The USA and UK have identified the teaching of the computing discipline as a national priority. It would be a threat to Australia’s economic future if Australian students are excluded from being able to fully contribute to such innovations by a curriculum that limits their learning about digital technologies to a comparably superficial treatment in the senior years of schooling. Students in other countries will be advantaged by a developmental curriculum throughout their schooling. We do not expect students studying mathematics or science to start their studies in upper secondary for the same good reasons.

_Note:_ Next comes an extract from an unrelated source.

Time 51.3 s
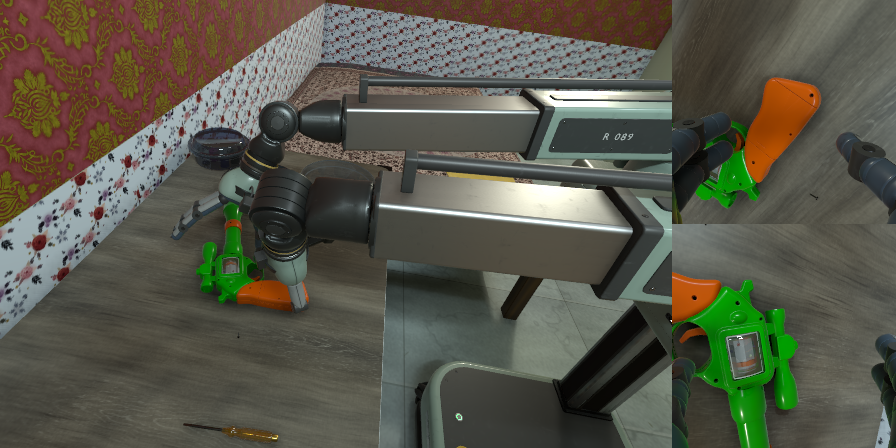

It is perplexing that the lack of support for computing as a discipline in the report is inconsistent with the Australian Government’s recognition of the importance of Science, Technology, Engineering and Mathematics (STEM). ACCE was encouraged by the government’s investment of 12 million dollars in the Restoring the focus on STEM in schools initiative that includes “the introduction of computer coding across different year levels in Australian schools leading to greater exposure to computational thinking, and, ultimately, expanding the pool of ICT-skilled workers.” ACCE is subsequently dismayed that this is not reflected in the proposed curriculum models.

For Australia to have a world class, 21st Century curriculum, students should have the opportunity to engage in meaningful ways with how they can develop digital solutions that improve their lives and solve problems that increase in complexity over time. This is necessary to develop students’ capacity to creatively develop digital solutions, and in doing so, enable them with the ability to make considered study and career choices that involve the many facets of digital technologies, be they in information technology, science, the media, service, construction, medicine, arts, entertainment, law, teaching, politics, or other careers.

ACCE maintains that the teaching of computing as a discipline should be a core subject in any modern curriculum. Unfortunately, that view was not expressed in the report. Curiously, this view was expressed by the report subject matter specialist in the supplementary material. Of the two models presented in the report, the one proposed by Dr. Donnelly includes study of Digital Technologies only as an option for educational authorities in the states and territories. Such an approach loses much of the value of an Australian curriculum to further national goals. However, this is preferable to a mandated limiting of the study of the computing discipline to just the upper years of schooling as proposed by Professor Wiltshire. ACCE reiterates the need for Digital Technologies to be included as a core subject to some degree at all levels of schooling to enable a developmental approach to the discipline.

ACCE strongly recommends the government consults more widely with industry and professional groups such as the Australian Council for Computers in Education (ACCE), Australian Computer Society (ACS), Australian Information Industries Association (AIIA), and Digital Careers, and relevant government departments, to resolve how Digital Technologies can be included as a core subject in a 21st Century Australian Curriculum.

Dr Jason Zagami
President of the Australian Council for Computers in Education (ACCE)
[email protected] 0755528454

The Australian Council for Computers in Education (ACCE) is the national professional education body for the teaching of computing in Australian schools. It comprises representatives from all state and territory associations and the Australian Computer Society (ACS).